Anies memulai debat dengan mengangkat isu penegakkan hukum di Indonesia yang timpang karena tumpul ke pendukung pemerintah dan orang berduit, tetapi tajam ke oposisi dan rakyat kecil.
Anies bahkan juga .engangkat isu tentang telah bergesernya Indonesia dari negara hukum, menjadi negara kekuasaan di hampir 10 tahun pemerintahan Jokowi.
"Saat ini kita di persimpangan jalan, antara apakah tetap menjadi negara hukum di mana kekuasaan dikendalikan oleh hukum atau kita menjadi negara kekuasaan di mana hukum diatur dan dikendalikan oleh penguasa," katanya.
Mantan Gubernur DKI Jakarta itu berkali-kali terlibat debat panas dengan Prabowo yang partainya, yaitu Gerindra, mengusung Anies pada Pilkada Jakarta 2017 bersama PKS.
Perdebatan itu antara lain dipicu oleh isu demokrasi di Indonesia yang diangkat Anies, yang membuat ketua umum Partai Gerindra itu berang. Terlebih ketika Anies menyinggung putusan Mahkamah Konstitusi (MK) yang kontroversial, yang membuat putra sulung Jokowi dapat mendampingi Prabowo di Pilpres 2024 sebagai Cawapres-nya.
"Sesudah Bapak mendengar bahwa ternyata pencalonan persyaratannya bermasalah secara etika, pertanyaan saya, apa perasaan Bapak ketika mendengar bahwa ada pelanggaran etika di situ?" ujarnya.
Prabowo sendiri tampil kurang tenang dan karakternya yang emosional mendominasi saat terlibat debat panas dengan Anies.
"Mas Anies dipilih jadi Gubernur DKI menghadapi pemerintah yang berkuasa, saya yang usung bapak. Kalau demokrasi tidak berjalan, tidak mungkin Anda jadi gubernur. Kalau Jokowi diktator, Anda tidak mungkin jadi gubernur. Saya waktu itu oposisi Mas Anies, Anda ke rumah saya, Anda terpilih," katanya.
Serangan Prabowo yang menohok itu dijawab Anies dengan santai. Jawabannya justru membuka fakta mengapa Prabowo yang diduga dicurangi pada Pilpres 2019, melakukan rekonsiliasi dengan Jokowi yang dinobatkan KPU sebagai pemenang Pilpres 2019, dan kemudian menjadi Menteri Pertahanan-nya.
"Ketika kita menghadapi suatu proses demokrasi, di situ ada pemerintah dan oposisi.

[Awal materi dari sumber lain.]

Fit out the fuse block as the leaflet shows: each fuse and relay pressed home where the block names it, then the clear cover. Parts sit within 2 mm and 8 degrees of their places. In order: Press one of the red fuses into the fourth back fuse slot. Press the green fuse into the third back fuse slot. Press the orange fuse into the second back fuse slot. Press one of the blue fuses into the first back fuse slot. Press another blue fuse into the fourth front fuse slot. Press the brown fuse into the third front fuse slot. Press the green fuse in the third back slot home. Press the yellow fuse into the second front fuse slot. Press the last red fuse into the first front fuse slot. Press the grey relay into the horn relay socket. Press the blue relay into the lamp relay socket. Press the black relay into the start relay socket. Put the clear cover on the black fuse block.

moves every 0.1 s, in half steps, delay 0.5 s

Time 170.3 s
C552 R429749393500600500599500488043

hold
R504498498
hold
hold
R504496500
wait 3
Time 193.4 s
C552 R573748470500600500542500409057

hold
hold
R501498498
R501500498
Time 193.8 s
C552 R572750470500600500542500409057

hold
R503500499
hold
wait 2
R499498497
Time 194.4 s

Dua-duanya sama terhormat, dan ketika proses pengambilan keputusan itu dilakukan, bila ada oposisi, maka akan selalu ada pandangan, perspektif yang berbeda yang membuat masyarakat bisa menilai. Karena itu, oposisi sangat penting, dan sama-sama terhormat. Sayangnya, tidak semua tahan untuk berada pada oposisi. Seperti disampaikan Pak Prabowo, Pak Prabowo tidak tahan untuk jadi oposisi. Apa yang terjadi? Beliau ... Beliau sendiri yang menyampaikan tidak berada dalam kekuasaan membuat tidak bisa berbisnis dan berusaha. Karena itu harus berada di kekuasaan. Kekuasaan lebih dari soal bisnis, kekuasaan lebih dari soal uang, kekuasaan adalah masalah kehormatan untuk menjalankan kedaulatan rakyat," kata Anies.
Pendapat analis
Direktur Trias Politika Strategis Agung Baskoro dan Analis Politik melihat dominasi Anies di debat pertama Capres Pilpres 2024.

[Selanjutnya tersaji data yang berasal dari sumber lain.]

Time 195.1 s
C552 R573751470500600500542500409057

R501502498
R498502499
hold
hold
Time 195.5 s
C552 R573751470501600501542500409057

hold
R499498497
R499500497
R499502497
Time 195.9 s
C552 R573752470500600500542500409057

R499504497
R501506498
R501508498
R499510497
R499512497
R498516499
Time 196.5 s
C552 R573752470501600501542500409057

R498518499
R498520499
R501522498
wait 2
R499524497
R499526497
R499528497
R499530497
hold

Ia menilai kesiapan Anies, Prabowo, dan Ganjar ada di level yang sama. Namun, Anies menunjukkan konsistensi, terutama di sesi tanya-jawab.
"Harus diakui Anies unggul ketimbang Prabowo maupun Ganjar," kata Agung seperti dilansir CNN Indonesia sebagaimana dikutip Rabu (13/12/2023).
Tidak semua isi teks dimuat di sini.